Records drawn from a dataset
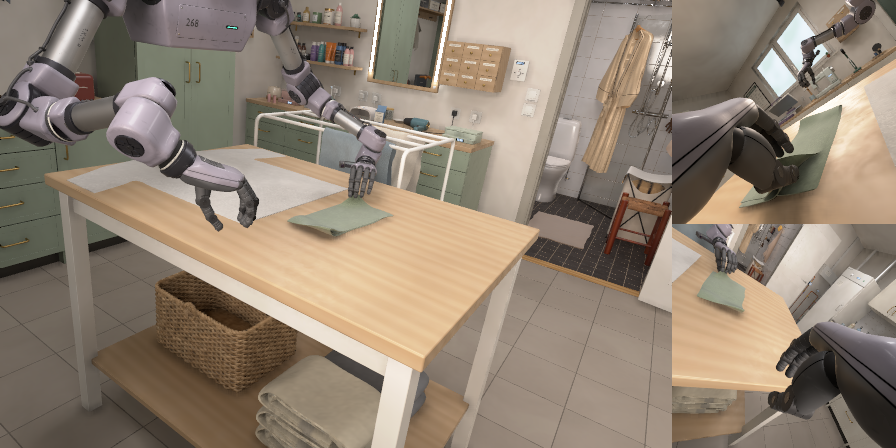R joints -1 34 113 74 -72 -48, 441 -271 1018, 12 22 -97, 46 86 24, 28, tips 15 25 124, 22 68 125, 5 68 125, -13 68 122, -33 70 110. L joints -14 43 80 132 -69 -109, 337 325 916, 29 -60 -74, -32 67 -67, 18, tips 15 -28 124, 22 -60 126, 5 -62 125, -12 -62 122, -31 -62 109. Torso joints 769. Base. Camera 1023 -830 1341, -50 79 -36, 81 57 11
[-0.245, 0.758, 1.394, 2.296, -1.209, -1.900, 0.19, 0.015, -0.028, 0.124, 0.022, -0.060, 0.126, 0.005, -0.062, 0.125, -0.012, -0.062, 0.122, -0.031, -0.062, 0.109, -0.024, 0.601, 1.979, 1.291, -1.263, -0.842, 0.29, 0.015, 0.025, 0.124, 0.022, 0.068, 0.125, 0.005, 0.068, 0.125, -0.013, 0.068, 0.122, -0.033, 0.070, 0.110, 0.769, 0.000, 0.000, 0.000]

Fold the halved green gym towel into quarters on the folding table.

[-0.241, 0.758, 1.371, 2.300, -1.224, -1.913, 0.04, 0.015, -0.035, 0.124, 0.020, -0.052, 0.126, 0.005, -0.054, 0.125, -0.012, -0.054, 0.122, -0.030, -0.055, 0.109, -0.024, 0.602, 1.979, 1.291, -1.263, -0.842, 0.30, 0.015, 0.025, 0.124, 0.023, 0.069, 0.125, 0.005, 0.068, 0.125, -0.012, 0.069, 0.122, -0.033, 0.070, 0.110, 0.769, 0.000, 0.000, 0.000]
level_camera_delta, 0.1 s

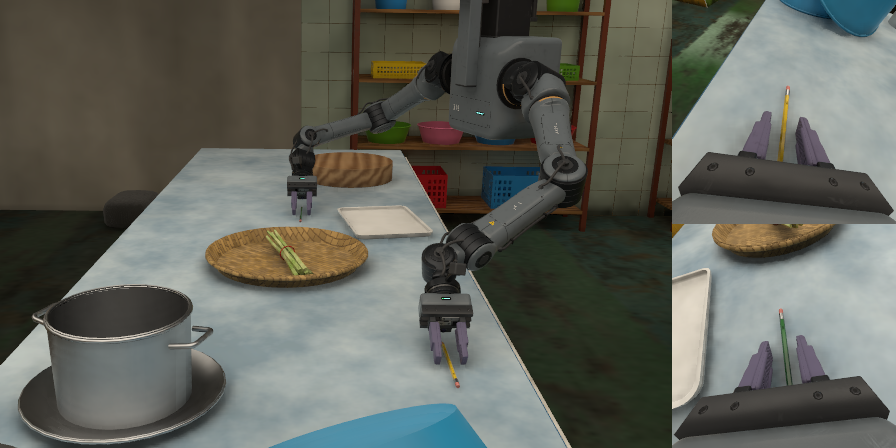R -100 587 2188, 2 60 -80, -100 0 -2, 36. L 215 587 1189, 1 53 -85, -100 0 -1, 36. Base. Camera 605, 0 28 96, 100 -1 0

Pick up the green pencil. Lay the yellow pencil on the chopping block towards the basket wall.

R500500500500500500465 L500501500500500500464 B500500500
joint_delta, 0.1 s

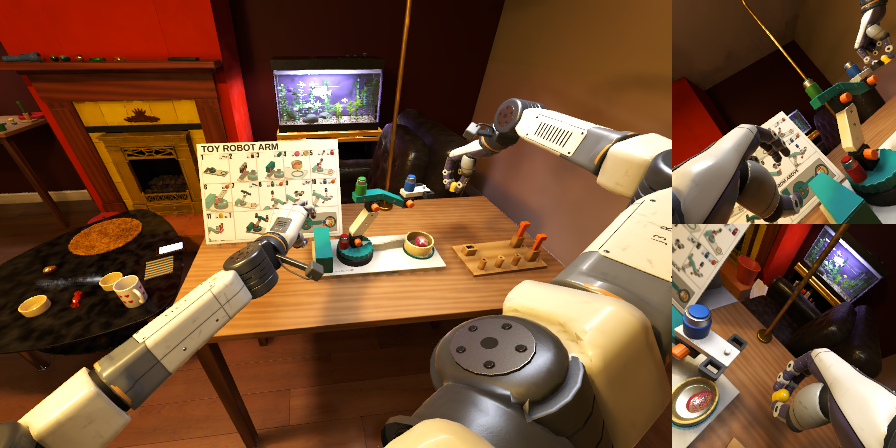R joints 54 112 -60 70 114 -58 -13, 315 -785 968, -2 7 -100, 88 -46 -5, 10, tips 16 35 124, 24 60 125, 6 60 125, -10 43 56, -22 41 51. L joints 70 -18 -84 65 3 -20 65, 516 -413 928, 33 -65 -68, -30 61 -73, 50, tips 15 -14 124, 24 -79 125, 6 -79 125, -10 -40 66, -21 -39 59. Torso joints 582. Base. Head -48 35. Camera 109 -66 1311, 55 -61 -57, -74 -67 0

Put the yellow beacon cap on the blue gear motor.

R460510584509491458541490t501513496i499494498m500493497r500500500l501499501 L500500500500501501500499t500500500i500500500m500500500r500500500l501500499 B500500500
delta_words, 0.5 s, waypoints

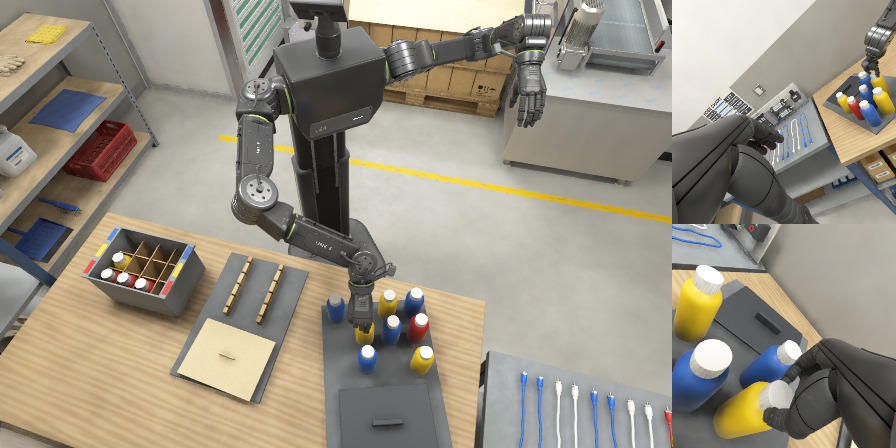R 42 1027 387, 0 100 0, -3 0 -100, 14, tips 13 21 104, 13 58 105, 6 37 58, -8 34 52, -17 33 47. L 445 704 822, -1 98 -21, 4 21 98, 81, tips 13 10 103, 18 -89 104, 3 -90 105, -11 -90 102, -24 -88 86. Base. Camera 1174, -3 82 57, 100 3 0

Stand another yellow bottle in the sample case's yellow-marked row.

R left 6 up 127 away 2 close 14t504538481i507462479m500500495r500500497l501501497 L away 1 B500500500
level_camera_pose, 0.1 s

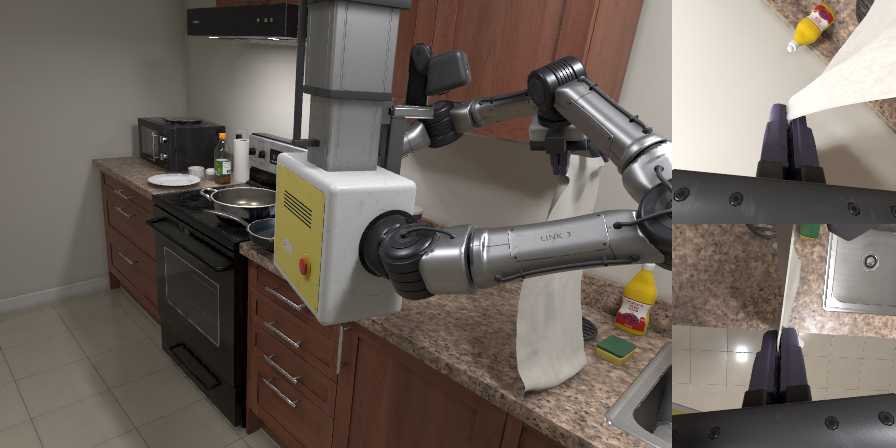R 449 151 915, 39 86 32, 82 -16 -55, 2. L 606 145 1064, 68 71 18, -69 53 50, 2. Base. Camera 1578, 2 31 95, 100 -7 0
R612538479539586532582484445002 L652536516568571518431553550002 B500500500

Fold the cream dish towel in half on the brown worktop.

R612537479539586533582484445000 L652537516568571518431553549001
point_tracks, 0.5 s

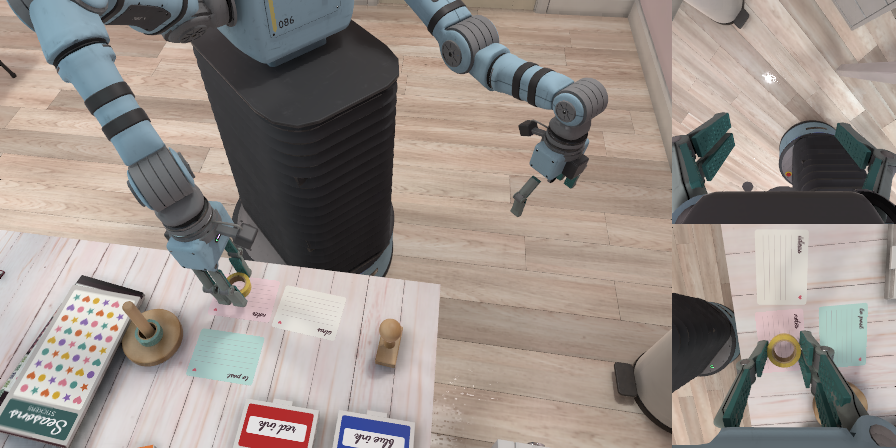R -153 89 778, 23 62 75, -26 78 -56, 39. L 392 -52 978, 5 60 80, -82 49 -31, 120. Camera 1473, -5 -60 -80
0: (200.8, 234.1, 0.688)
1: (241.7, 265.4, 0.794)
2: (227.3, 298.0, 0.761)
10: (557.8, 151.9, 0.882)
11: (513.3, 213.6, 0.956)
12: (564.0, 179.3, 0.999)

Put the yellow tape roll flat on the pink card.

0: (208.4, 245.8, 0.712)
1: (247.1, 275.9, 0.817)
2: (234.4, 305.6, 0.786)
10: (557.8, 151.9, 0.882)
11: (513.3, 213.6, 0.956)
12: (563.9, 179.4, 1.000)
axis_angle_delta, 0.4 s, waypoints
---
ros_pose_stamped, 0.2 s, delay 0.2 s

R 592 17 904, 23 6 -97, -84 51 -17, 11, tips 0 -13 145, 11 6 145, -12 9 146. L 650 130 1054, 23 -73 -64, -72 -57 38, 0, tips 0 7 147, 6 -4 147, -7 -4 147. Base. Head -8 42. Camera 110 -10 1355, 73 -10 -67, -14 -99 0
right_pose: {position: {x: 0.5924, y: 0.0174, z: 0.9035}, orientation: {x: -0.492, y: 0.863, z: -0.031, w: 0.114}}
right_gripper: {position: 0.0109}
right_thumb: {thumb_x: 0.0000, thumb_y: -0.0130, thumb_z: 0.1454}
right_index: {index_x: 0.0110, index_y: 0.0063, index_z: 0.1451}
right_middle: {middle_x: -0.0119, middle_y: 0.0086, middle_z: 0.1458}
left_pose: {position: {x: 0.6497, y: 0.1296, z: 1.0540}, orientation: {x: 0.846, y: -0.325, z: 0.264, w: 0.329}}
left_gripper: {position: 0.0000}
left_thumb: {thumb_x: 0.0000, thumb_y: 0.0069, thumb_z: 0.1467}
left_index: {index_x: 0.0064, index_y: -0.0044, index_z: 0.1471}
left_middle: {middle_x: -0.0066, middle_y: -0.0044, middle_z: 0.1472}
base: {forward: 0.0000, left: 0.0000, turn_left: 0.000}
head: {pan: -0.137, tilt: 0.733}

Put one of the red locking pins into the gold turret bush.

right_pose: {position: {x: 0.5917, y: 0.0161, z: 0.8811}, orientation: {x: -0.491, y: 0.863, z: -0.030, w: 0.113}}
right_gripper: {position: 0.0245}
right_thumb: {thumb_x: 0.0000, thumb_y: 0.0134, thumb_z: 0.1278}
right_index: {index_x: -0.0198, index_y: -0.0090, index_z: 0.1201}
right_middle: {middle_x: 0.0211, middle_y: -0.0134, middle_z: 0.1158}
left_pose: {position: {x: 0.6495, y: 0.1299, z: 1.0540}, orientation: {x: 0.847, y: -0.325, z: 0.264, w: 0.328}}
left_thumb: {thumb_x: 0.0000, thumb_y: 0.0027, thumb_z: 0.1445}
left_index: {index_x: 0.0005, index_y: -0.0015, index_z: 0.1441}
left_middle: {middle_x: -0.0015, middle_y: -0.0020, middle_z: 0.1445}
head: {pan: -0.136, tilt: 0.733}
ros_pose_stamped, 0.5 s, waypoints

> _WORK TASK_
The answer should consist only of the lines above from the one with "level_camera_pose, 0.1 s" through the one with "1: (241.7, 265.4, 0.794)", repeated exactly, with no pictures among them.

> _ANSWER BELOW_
level_camera_pose, 0.1 s

R 449 151 915, 39 86 32, 82 -16 -55, 2. L 606 145 1064, 68 71 18, -69 53 50, 2. Base. Camera 1578, 2 31 95, 100 -7 0
R612538479539586532582484445002 L652536516568571518431553550002 B500500500

Fold the cream dish towel in half on the brown worktop.

R612537479539586533582484445000 L652537516568571518431553549001
point_tracks, 0.5 s

R -153 89 778, 23 62 75, -26 78 -56, 39. L 392 -52 978, 5 60 80, -82 49 -31, 120. Camera 1473, -5 -60 -80
0: (200.8, 234.1, 0.688)
1: (241.7, 265.4, 0.794)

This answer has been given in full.